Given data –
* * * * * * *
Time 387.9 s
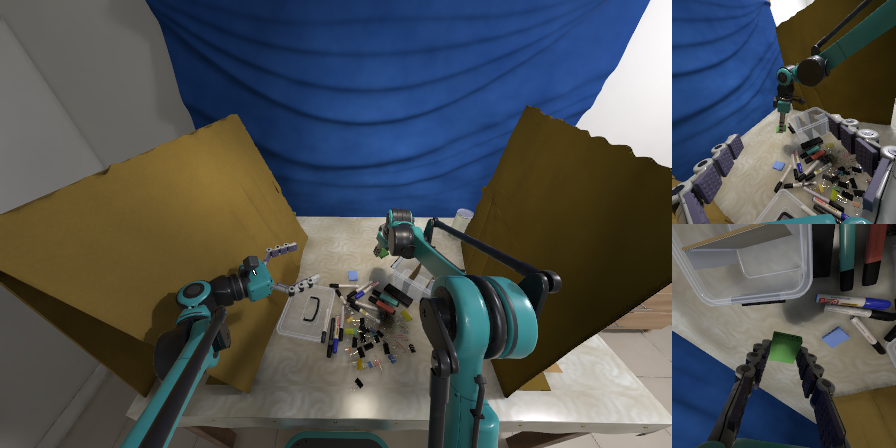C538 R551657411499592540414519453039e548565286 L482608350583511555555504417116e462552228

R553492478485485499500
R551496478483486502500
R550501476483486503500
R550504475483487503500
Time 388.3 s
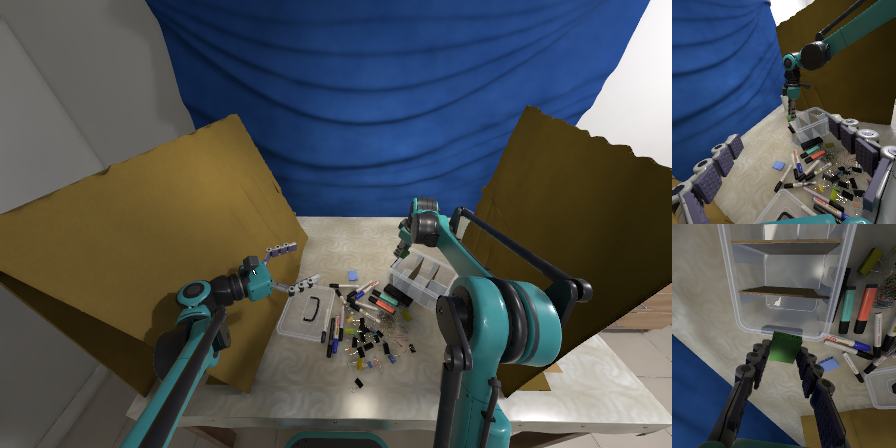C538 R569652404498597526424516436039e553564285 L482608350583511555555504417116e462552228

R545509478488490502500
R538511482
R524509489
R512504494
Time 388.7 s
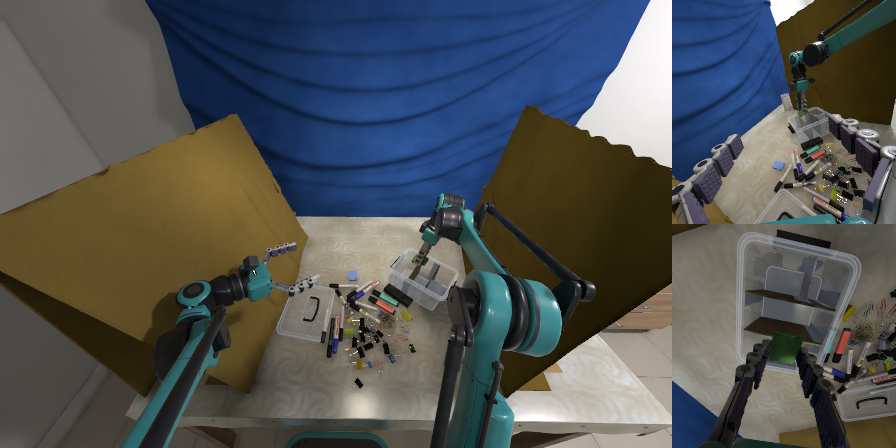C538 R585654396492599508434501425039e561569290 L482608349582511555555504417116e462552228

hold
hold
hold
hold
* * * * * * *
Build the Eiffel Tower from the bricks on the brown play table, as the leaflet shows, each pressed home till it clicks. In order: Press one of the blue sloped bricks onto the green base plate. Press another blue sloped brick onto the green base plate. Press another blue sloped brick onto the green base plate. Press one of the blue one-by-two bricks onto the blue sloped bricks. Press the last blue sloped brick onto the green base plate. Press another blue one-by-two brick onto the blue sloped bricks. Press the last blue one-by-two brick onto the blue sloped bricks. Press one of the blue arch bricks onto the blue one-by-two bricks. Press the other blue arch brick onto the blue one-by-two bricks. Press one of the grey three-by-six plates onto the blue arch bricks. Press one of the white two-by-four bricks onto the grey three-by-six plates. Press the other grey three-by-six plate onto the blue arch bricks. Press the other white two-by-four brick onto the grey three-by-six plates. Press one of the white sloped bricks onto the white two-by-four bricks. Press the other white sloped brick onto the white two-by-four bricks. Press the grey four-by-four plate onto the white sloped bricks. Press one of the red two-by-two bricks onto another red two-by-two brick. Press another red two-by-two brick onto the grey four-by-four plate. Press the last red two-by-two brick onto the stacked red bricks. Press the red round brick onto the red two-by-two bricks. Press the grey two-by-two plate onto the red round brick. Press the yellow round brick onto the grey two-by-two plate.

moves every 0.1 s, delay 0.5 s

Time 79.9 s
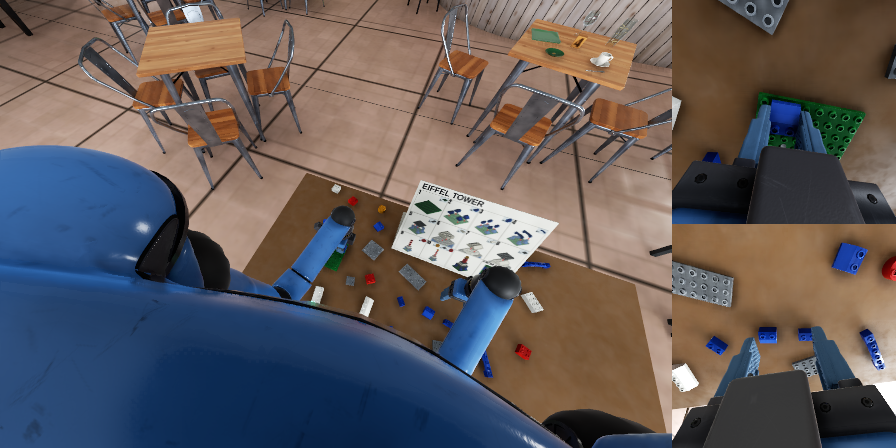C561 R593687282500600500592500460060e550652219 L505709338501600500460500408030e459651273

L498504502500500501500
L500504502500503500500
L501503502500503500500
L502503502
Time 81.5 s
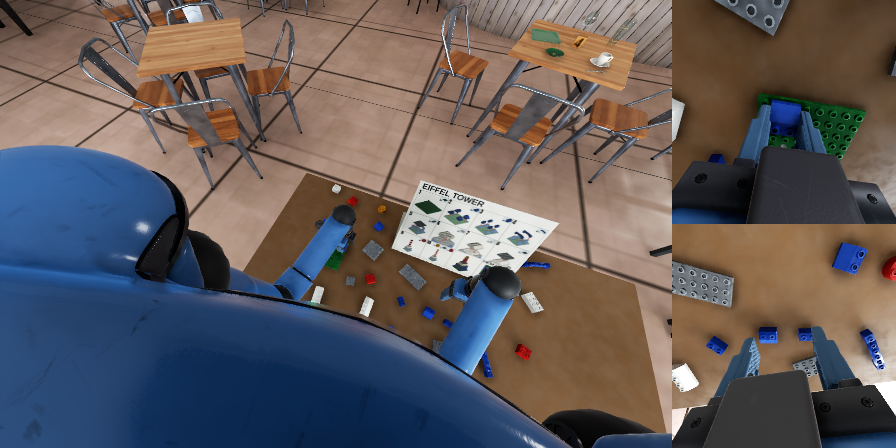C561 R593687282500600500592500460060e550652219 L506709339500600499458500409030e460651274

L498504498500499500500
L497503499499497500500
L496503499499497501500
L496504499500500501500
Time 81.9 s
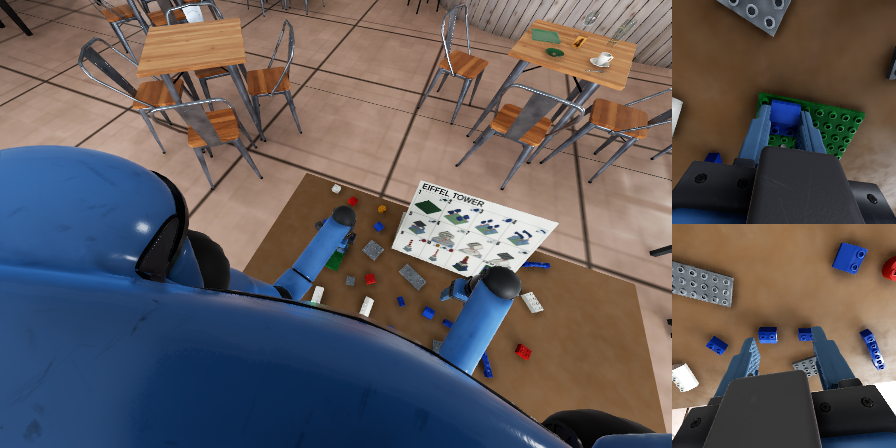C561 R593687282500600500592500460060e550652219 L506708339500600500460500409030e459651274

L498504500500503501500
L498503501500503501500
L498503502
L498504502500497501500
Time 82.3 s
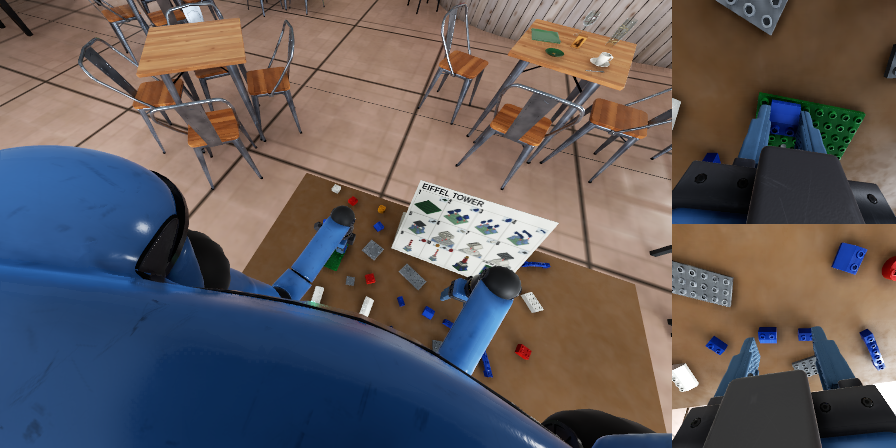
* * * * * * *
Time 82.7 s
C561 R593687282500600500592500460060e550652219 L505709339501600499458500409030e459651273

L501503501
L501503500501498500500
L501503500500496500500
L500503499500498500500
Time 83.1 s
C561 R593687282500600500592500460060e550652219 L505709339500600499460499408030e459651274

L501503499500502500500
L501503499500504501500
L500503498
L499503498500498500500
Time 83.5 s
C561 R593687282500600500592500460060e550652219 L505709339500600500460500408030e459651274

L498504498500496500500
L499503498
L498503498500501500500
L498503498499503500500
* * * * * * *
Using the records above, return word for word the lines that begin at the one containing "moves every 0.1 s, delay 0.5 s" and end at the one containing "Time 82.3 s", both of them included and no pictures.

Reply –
moves every 0.1 s, delay 0.5 s

Time 79.9 s
C561 R593687282500600500592500460060e550652219 L505709338501600500460500408030e459651273

L498504502500500501500
L500504502500503500500
L501503502500503500500
L502503502
Time 81.5 s
C561 R593687282500600500592500460060e550652219 L506709339500600499458500409030e460651274

L498504498500499500500
L497503499499497500500
L496503499499497501500
L496504499500500501500
Time 81.9 s
C561 R593687282500600500592500460060e550652219 L506708339500600500460500409030e459651274

L498504500500503501500
L498503501500503501500
L498503502
L498504502500497501500
Time 82.3 s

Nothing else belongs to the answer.